LONDON -- It is possible that in some dark cavern by the River Thames, or wherever it is that Labor's inner circle does its thinking, party planners are already plotting who is going to do what in government for the next five years. Labor is confident of winning the election on June 7: Its lead in the opinion polls has never dropped below 10 percent, it is currently around 13 percent, and every time a Conservative opens his mouth, the potential Tory vote falls even further.
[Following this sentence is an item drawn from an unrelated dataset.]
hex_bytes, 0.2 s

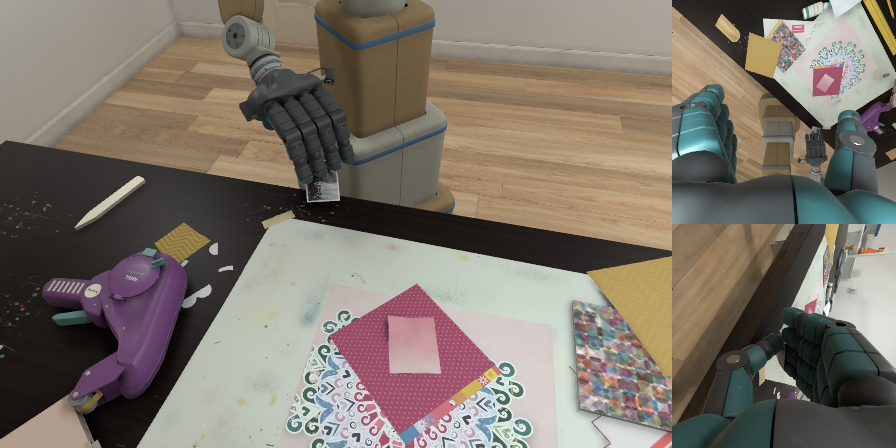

That's what the polls say. They are hard to believe, because Britain at the moment seems to be filled with a hundred disaffected voices. But maybe that's the point. There are a hundred different grumbles. But at the last election, which brought Labor to power in May 1997, there was really only one loud cry, and that was: "Get the Tories out."

Today, because there is no such single voice, the election is a very different beast -- a subdued and mutinous and fractious one. The frail enthusiasm for politics, for the workings of a democracy, has been submerged under the slow land-slip of cynicism and confusion. While Labor ministers zip round the country weighed down only by their sheaves of statistics showing that things have got better -- smaller classes, more nurses, shorter waiting time for medical treatment, better transport -- whoops, nothing good to be said about transport at all, but look, much less unemployment, low inflation, a national minimum wage. . . . While they briefly take on the burden of trying to prove to a cynical public that governments can and have made things better, the voters ungraciously withhold their enthusiasm.